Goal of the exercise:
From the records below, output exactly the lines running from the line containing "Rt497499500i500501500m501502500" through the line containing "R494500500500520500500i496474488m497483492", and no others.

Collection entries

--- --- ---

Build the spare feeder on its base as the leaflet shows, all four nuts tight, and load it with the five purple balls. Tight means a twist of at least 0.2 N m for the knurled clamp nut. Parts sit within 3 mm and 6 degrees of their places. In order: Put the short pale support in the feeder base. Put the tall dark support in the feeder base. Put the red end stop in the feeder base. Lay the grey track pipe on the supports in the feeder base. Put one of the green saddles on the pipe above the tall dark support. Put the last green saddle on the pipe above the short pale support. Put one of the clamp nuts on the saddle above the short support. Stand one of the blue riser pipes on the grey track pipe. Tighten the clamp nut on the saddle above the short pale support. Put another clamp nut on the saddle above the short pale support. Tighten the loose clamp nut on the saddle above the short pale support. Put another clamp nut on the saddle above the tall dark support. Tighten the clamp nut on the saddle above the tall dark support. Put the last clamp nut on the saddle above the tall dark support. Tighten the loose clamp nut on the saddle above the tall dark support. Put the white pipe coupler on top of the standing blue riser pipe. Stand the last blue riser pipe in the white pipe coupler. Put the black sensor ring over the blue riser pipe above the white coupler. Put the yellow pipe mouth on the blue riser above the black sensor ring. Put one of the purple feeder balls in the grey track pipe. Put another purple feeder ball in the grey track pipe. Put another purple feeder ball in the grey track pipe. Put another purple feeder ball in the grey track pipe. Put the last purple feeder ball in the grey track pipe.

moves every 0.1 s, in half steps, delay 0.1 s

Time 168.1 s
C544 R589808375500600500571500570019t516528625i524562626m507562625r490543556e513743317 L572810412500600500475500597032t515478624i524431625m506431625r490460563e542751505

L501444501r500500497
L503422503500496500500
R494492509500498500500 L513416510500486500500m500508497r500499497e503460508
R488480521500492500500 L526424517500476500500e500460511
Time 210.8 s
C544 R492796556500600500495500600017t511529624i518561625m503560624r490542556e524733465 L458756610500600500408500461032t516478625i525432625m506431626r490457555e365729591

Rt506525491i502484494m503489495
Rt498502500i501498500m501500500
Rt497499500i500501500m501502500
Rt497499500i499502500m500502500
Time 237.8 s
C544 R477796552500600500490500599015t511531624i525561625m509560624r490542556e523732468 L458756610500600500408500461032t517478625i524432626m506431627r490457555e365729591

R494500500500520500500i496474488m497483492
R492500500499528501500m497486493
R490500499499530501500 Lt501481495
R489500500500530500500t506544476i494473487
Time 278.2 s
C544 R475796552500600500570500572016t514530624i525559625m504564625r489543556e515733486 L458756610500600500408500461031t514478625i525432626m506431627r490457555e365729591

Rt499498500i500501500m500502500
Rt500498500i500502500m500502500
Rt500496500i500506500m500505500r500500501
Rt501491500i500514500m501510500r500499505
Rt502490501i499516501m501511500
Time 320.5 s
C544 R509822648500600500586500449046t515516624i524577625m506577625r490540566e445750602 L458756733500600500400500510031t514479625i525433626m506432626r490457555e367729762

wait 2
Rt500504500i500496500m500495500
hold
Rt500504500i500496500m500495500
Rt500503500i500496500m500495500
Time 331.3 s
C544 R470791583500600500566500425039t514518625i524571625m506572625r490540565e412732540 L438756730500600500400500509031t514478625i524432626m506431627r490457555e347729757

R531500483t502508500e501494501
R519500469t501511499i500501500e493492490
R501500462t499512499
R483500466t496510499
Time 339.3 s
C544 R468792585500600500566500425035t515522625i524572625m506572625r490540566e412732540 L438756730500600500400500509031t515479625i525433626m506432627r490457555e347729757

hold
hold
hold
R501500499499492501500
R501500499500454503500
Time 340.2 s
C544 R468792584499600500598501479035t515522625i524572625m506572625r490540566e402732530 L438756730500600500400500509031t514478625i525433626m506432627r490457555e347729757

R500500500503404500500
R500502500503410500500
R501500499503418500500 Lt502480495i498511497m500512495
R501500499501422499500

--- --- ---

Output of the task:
Rt497499500i500501500m501502500
Rt497499500i499502500m500502500
Time 237.8 s
C544 R477796552500600500490500599015t511531624i525561625m509560624r490542556e523732468 L458756610500600500408500461032t517478625i524432626m506431627r490457555e365729591

R494500500500520500500i496474488m497483492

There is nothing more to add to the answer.